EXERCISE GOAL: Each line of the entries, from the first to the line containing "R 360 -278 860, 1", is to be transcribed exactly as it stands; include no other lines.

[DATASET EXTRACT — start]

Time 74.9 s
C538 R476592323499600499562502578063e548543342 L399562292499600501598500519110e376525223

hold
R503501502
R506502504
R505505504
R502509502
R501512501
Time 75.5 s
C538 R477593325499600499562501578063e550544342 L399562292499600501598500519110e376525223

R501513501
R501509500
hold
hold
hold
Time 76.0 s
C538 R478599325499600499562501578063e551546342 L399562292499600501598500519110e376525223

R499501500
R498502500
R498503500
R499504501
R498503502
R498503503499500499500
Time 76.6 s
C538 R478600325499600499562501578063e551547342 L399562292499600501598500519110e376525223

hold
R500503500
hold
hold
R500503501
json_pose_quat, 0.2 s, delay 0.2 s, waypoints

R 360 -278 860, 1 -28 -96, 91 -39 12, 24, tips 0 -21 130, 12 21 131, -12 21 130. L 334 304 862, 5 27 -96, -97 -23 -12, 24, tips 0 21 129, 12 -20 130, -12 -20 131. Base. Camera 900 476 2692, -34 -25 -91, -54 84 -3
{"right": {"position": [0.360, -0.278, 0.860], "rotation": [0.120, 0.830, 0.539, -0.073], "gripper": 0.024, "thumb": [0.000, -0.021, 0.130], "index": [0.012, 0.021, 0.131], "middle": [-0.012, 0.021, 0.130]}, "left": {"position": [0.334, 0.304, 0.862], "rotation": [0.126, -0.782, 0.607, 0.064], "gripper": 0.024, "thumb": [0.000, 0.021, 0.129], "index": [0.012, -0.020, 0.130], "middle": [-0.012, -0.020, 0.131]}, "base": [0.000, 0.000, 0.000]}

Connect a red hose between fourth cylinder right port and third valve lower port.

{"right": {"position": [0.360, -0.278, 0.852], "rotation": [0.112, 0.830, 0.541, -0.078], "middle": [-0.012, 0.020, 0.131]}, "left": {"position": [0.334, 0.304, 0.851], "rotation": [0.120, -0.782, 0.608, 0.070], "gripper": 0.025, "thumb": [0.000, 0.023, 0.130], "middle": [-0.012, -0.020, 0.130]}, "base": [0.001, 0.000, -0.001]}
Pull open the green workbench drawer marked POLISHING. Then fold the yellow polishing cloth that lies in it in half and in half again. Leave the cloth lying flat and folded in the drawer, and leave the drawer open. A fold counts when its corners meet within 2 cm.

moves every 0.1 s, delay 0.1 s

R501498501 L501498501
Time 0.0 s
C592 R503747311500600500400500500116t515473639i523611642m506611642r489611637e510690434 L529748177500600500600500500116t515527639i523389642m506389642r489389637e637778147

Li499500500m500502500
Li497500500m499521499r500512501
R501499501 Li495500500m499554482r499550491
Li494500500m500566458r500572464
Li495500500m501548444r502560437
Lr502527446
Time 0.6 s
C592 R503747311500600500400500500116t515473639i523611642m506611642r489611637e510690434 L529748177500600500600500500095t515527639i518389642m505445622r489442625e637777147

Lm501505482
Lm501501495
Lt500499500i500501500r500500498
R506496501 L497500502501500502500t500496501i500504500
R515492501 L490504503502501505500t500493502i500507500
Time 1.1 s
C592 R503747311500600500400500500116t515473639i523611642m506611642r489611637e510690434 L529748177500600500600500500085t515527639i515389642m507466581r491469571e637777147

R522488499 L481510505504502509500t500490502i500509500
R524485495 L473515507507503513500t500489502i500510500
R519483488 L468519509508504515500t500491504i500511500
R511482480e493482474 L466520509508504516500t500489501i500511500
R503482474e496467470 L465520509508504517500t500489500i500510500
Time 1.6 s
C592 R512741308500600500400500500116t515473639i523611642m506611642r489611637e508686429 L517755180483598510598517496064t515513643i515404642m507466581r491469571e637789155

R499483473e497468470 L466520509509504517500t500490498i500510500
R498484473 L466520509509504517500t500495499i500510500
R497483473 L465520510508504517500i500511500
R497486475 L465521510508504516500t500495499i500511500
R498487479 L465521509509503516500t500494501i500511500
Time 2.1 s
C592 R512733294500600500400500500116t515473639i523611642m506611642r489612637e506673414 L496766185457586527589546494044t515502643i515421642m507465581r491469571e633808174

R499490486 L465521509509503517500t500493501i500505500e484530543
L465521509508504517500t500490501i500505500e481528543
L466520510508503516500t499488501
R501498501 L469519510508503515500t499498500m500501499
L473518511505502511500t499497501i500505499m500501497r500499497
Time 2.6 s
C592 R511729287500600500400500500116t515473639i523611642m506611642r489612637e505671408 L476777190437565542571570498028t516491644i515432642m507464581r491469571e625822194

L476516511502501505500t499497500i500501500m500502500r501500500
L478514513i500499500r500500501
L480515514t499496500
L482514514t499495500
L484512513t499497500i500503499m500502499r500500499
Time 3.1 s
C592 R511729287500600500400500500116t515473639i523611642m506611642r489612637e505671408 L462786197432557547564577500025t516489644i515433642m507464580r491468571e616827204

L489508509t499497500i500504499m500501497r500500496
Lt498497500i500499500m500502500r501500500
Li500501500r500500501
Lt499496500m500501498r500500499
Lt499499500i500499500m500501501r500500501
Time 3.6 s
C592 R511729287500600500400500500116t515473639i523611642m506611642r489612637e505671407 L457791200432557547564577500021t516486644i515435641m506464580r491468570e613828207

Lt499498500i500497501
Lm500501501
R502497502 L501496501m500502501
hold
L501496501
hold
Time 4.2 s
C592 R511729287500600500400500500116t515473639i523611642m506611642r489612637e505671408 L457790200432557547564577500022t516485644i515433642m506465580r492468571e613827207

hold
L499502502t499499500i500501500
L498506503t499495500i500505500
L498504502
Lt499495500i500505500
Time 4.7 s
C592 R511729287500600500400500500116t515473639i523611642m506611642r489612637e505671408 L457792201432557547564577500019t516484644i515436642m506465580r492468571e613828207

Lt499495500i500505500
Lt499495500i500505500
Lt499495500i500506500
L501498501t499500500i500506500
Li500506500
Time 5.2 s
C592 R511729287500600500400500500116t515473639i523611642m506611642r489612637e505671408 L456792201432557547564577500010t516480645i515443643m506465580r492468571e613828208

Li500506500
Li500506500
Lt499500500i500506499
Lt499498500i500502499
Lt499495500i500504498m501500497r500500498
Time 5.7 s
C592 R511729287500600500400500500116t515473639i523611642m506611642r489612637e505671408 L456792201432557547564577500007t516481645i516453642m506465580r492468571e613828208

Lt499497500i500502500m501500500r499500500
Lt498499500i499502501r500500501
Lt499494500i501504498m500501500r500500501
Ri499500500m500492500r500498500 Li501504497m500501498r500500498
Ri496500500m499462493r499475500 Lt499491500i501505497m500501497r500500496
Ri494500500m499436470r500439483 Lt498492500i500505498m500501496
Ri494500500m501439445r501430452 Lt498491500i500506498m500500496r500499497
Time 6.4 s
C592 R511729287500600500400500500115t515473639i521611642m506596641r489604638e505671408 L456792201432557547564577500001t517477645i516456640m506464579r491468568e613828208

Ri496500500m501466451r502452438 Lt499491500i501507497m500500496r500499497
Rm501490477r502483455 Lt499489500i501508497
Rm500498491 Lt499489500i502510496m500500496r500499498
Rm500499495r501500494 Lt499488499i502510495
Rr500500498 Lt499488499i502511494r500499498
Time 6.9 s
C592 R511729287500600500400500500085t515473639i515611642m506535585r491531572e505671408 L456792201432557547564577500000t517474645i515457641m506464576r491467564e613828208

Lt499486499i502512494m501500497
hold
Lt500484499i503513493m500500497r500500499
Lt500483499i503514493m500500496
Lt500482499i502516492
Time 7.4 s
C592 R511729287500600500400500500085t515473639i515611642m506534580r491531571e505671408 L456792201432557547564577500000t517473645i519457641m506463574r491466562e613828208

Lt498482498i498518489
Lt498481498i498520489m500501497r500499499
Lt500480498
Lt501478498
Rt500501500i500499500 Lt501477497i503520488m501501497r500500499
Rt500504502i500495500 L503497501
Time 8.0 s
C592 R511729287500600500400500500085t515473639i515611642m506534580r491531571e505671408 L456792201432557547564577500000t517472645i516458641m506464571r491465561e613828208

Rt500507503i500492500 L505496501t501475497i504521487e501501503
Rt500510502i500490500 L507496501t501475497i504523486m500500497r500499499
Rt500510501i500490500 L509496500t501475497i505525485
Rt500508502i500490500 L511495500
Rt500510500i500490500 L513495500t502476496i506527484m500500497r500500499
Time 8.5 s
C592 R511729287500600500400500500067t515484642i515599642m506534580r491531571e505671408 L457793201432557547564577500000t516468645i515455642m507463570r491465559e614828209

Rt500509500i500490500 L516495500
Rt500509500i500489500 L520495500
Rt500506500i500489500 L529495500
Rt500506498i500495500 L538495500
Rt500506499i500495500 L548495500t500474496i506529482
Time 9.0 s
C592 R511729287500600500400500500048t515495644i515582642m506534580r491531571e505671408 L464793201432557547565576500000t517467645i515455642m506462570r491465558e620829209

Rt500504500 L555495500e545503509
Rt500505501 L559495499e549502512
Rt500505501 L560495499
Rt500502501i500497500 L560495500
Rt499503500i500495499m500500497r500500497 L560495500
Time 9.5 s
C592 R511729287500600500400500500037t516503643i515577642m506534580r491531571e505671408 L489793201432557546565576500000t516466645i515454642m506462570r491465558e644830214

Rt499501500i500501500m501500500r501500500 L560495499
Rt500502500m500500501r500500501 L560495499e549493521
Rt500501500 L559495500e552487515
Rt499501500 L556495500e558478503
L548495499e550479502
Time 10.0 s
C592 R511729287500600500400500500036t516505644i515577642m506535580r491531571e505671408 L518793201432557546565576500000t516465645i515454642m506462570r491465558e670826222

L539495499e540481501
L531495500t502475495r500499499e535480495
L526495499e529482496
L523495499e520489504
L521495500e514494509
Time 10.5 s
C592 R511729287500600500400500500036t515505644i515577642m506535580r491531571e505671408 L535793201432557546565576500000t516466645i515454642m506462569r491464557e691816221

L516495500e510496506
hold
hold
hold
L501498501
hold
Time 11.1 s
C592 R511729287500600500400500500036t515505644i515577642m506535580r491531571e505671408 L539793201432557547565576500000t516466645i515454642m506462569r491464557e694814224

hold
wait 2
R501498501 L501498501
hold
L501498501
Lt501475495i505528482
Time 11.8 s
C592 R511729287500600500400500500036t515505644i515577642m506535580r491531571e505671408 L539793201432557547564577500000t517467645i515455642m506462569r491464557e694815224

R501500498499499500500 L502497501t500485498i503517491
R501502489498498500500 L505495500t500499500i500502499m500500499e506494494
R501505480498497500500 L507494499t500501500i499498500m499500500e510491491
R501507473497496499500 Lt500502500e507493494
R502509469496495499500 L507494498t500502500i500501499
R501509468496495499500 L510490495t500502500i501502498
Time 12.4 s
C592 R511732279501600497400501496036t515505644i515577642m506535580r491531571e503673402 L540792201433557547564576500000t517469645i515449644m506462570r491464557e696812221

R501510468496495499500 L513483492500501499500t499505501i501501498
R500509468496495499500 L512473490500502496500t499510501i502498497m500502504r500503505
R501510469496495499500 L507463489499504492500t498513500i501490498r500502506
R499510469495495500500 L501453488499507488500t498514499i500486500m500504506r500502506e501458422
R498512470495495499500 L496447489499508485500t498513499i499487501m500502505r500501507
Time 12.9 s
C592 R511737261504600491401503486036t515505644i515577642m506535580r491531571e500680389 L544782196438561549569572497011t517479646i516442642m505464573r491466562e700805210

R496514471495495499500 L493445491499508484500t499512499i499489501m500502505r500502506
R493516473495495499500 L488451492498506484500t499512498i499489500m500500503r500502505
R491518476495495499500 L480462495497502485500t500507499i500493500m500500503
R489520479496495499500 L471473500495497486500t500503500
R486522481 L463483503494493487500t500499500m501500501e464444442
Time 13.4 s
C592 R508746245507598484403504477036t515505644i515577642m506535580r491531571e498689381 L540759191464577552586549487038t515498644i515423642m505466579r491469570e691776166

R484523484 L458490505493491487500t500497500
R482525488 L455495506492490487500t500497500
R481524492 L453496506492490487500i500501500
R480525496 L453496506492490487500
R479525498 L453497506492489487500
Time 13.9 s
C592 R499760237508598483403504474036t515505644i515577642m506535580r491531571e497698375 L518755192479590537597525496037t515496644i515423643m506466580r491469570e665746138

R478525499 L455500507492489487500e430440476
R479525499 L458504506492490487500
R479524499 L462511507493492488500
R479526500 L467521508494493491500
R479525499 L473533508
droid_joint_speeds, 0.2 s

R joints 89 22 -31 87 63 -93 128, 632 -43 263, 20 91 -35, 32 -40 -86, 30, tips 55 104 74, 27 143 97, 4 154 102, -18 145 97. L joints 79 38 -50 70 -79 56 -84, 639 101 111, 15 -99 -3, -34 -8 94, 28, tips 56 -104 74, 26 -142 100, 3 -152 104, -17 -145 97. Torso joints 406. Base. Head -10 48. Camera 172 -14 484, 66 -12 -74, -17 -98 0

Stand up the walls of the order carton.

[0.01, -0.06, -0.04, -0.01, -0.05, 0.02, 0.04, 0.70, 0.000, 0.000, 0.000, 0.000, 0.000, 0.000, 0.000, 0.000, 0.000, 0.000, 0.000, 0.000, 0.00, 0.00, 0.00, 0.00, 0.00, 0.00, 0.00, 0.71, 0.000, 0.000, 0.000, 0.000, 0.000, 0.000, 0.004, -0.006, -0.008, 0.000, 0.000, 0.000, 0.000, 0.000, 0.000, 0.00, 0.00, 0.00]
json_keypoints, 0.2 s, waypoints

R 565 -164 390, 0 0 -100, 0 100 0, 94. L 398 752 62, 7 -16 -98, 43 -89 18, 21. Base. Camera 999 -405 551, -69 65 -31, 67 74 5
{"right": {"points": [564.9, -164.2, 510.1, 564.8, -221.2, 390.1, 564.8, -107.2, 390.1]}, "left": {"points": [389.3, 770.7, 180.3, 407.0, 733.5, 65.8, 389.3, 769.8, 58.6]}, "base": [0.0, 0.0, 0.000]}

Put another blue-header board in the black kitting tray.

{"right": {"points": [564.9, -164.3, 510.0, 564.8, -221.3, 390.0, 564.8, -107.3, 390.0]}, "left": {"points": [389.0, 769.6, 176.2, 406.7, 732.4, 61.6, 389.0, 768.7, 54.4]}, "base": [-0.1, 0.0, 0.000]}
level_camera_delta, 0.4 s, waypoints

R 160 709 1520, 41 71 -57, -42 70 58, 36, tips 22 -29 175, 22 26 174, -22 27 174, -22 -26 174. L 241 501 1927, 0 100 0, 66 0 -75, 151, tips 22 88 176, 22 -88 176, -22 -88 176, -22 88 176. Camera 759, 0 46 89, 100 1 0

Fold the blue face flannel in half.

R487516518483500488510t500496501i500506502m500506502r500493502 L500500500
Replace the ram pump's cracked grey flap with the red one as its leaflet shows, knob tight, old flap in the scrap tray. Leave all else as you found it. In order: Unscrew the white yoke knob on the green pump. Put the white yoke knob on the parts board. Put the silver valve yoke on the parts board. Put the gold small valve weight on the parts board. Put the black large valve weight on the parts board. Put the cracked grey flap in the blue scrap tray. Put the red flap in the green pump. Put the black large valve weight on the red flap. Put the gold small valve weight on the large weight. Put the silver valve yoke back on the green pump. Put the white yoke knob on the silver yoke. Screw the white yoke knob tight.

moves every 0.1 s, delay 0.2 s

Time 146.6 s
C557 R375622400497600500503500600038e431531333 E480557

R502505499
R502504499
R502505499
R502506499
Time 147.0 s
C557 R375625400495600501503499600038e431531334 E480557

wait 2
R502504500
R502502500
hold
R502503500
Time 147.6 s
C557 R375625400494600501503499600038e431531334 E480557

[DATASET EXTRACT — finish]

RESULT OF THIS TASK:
Time 74.9 s
C538 R476592323499600499562502578063e548543342 L399562292499600501598500519110e376525223

hold
R503501502
R506502504
R505505504
R502509502
R501512501
Time 75.5 s
C538 R477593325499600499562501578063e550544342 L399562292499600501598500519110e376525223

R501513501
R501509500
hold
hold
hold
Time 76.0 s
C538 R478599325499600499562501578063e551546342 L399562292499600501598500519110e376525223

R499501500
R498502500
R498503500
R499504501
R498503502
R498503503499500499500
Time 76.6 s
C538 R478600325499600499562501578063e551547342 L399562292499600501598500519110e376525223

hold
R500503500
hold
hold
R500503501
json_pose_quat, 0.2 s, delay 0.2 s, waypoints

R 360 -278 860, 1 -28 -96, 91 -39 12, 24, tips 0 -21 130, 12 21 131, -12 21 130. L 334 304 862, 5 27 -96, -97 -23 -12, 24, tips 0 21 129, 12 -20 130, -12 -20 131. Base. Camera 900 476 2692, -34 -25 -91, -54 84 -3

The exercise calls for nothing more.